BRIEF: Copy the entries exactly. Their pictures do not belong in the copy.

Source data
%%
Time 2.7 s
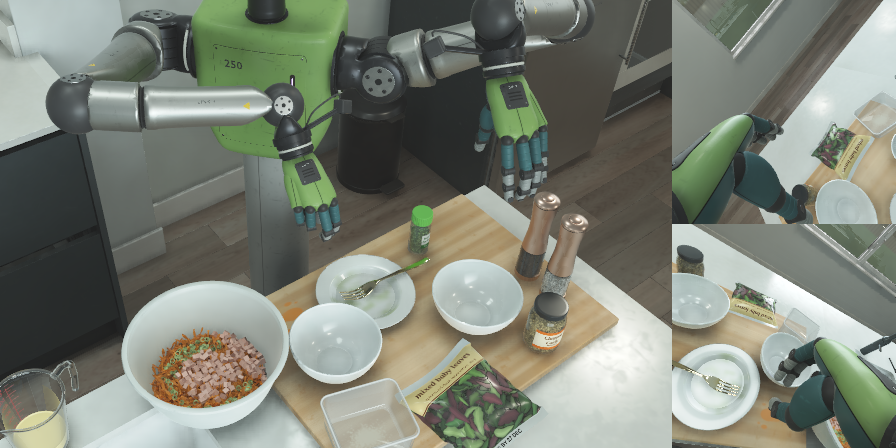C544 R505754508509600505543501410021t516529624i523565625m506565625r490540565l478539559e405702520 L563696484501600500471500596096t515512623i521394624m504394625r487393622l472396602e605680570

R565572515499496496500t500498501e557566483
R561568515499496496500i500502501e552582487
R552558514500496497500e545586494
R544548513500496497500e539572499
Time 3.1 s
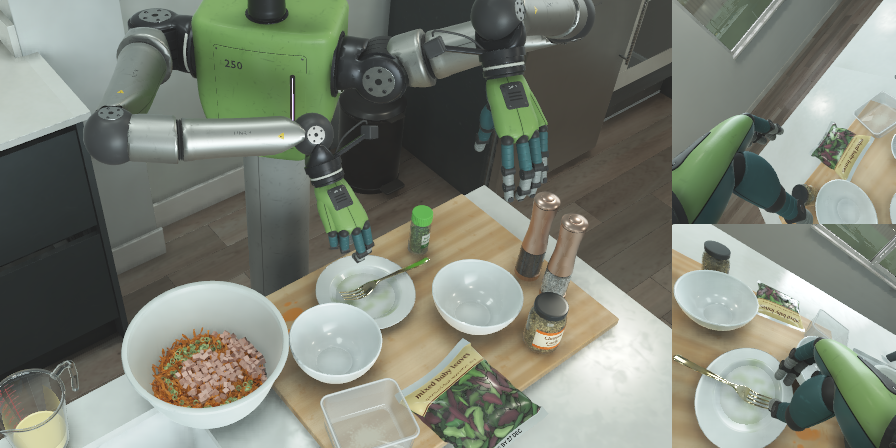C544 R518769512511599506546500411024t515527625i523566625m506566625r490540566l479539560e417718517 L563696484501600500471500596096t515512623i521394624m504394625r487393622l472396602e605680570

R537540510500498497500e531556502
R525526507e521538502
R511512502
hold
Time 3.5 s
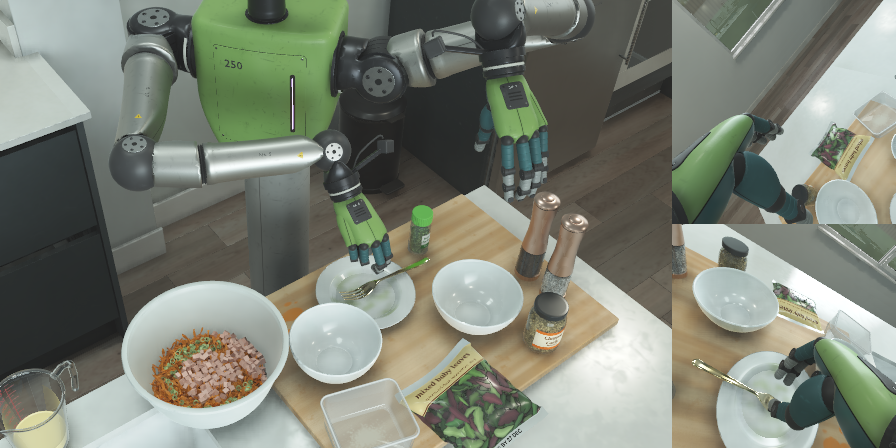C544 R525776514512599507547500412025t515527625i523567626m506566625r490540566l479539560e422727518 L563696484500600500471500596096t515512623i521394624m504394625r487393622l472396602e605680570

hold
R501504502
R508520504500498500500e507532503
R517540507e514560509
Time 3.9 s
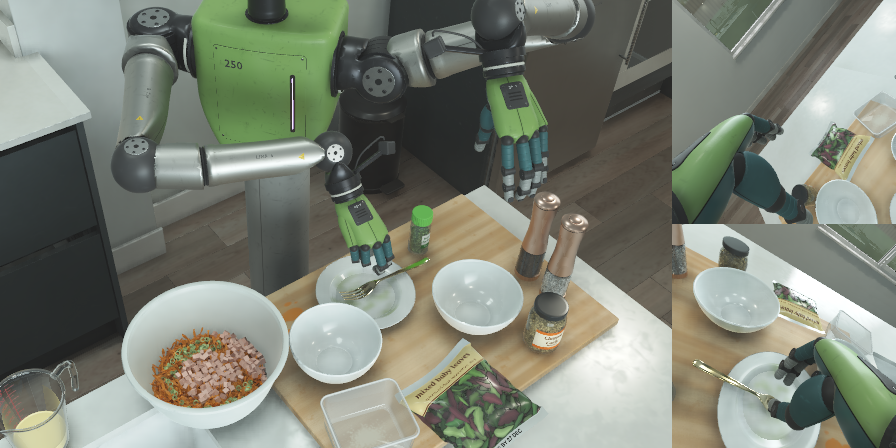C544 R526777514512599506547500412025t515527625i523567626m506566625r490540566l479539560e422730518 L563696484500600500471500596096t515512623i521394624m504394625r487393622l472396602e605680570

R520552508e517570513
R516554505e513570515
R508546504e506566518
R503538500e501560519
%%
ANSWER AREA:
Time 2.7 s
C544 R505754508509600505543501410021t516529624i523565625m506565625r490540565l478539559e405702520 L563696484501600500471500596096t515512623i521394624m504394625r487393622l472396602e605680570

R565572515499496496500t500498501e557566483
R561568515499496496500i500502501e552582487
R552558514500496497500e545586494
R544548513500496497500e539572499
Time 3.1 s
C544 R518769512511599506546500411024t515527625i523566625m506566625r490540566l479539560e417718517 L563696484501600500471500596096t515512623i521394624m504394625r487393622l472396602e605680570

R537540510500498497500e531556502
R525526507e521538502
R511512502
hold
Time 3.5 s
C544 R525776514512599507547500412025t515527625i523567626m506566625r490540566l479539560e422727518 L563696484500600500471500596096t515512623i521394624m504394625r487393622l472396602e605680570

hold
R501504502
R508520504500498500500e507532503
R517540507e514560509
Time 3.9 s
C544 R526777514512599506547500412025t515527625i523567626m506566625r490540566l479539560e422730518 L563696484500600500471500596096t515512623i521394624m504394625r487393622l472396602e605680570

R520552508e517570513
R516554505e513570515
R508546504e506566518
R503538500e501560519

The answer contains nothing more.